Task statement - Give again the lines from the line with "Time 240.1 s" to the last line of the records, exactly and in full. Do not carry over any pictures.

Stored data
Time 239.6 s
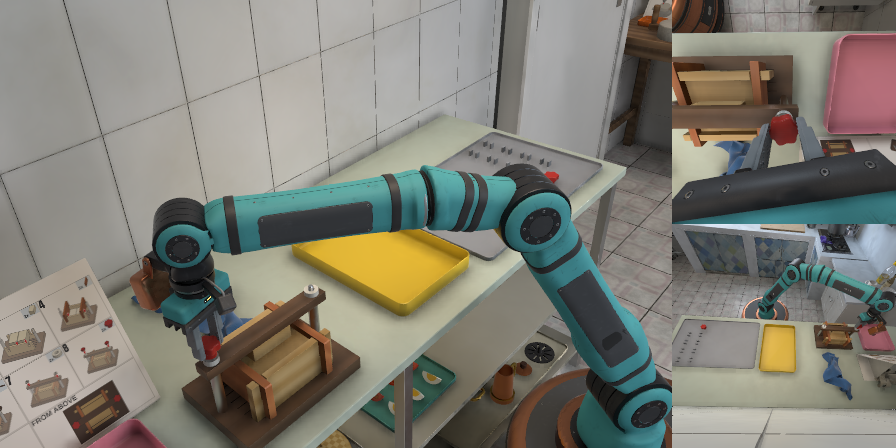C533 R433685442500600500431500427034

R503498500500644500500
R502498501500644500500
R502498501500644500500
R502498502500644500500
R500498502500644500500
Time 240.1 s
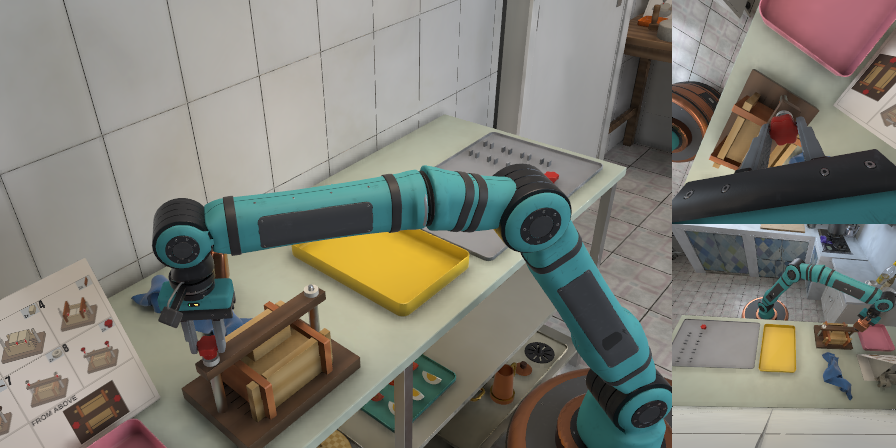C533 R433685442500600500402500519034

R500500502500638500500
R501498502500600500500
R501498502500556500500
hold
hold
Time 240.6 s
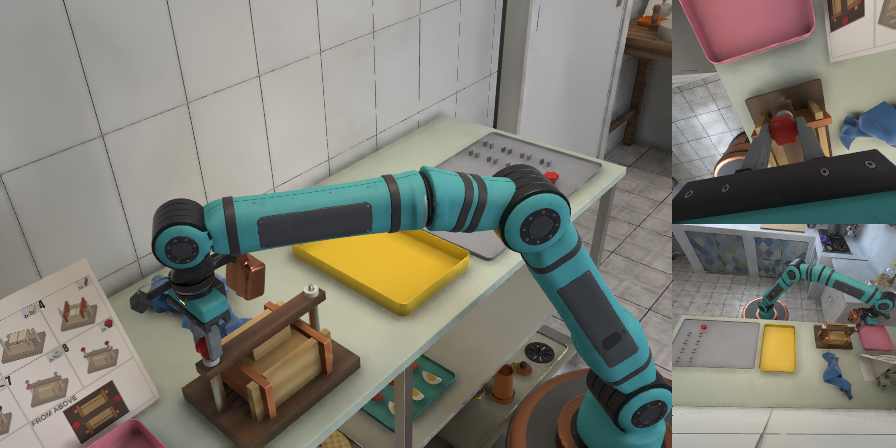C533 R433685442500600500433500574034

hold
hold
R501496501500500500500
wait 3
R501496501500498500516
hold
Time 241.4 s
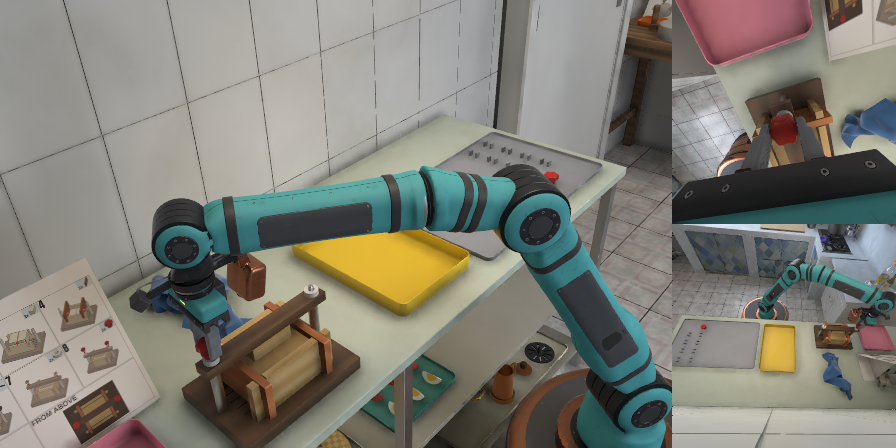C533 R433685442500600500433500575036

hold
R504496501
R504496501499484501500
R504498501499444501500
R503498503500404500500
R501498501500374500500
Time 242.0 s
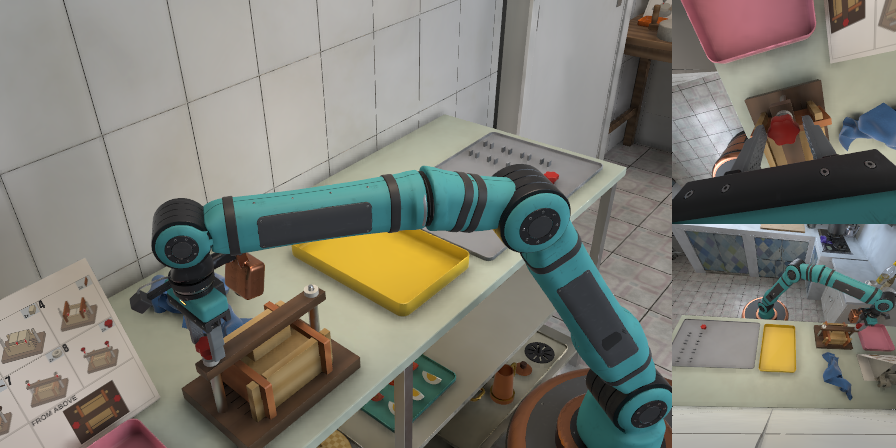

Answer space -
Time 240.1 s
C533 R433685442500600500402500519034

R500500502500638500500
R501498502500600500500
R501498502500556500500
hold
hold
Time 240.6 s
C533 R433685442500600500433500574034

hold
hold
R501496501500500500500
wait 3
R501496501500498500516
hold
Time 241.4 s
C533 R433685442500600500433500575036

hold
R504496501
R504496501499484501500
R504498501499444501500
R503498503500404500500
R501498501500374500500
Time 242.0 s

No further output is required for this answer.